When I received my acceptance letter to study journalism I thought I had chosen my direction in life. A year has now passed, and I have learned that I did not settle on a specific path at all. This education opens so many doors, and the university gives me the opportunity to discover what is behind these doors. I am now a good kind of confused.
”Hi, my name is Karoline Dam. I am a journalism student from the University of Southern Denmark. Do you have a moment?”
I have lost count on how many times I have said this the last year, but I will probably never get tired of that phrase anyway: All these people I get to speak to. The stories that they share with me, and I am allowed to tell others. It makes me feel really privileged.
Out in the field for Newsweek. Photo: Signe Julie Andersen.
The journalism education at the University of Southern Denmark (SDU) has given me the opportunity to tell so many stories: I have recently discussed the guerilla movement FARC with a former Colombian officer, questioned the function of a prayer room with Hetem, who is a Muslim, and met Mads who lives in polyamory, and tore down some of my prejudices. I am positive that it is these kinds of people I will continue to search for, but if their stories will be told with the help of a pen, a video camera or a dictaphone, only time will show.
Doubts in my journalistic brain
Our education covers all aspects of a possible journalistic career.
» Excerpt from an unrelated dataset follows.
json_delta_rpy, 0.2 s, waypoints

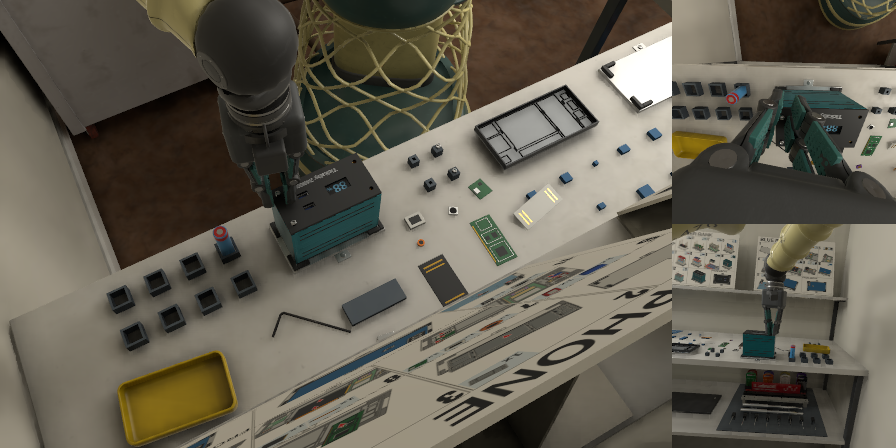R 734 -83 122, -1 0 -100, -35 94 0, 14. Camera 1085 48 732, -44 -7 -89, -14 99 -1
Writing, radio, TV, or digital storytelling? I get to try it all.
And that has left me with a doubt. But a great kind of doubt.
Half a year for each of the above-mentioned areas does not leave me a specialist, but definitely a multi-skiller. In today’s journalistic practice where the internet is a thing and news happen every second, I am sure that making journalistic newcomers to multi-skillers is the right way to teach.
A journalistic nerd
I have learned to write a captive subhead, to create a picture universe for radio, and now I am just learning to edit a TV interview. But I am not only learning to “do” journalism, I am also learning how journalism historically has affected the world, how politics have an impact on journalists vis-à-vis, and how research and statistics will help me create a thorough and well-argued article.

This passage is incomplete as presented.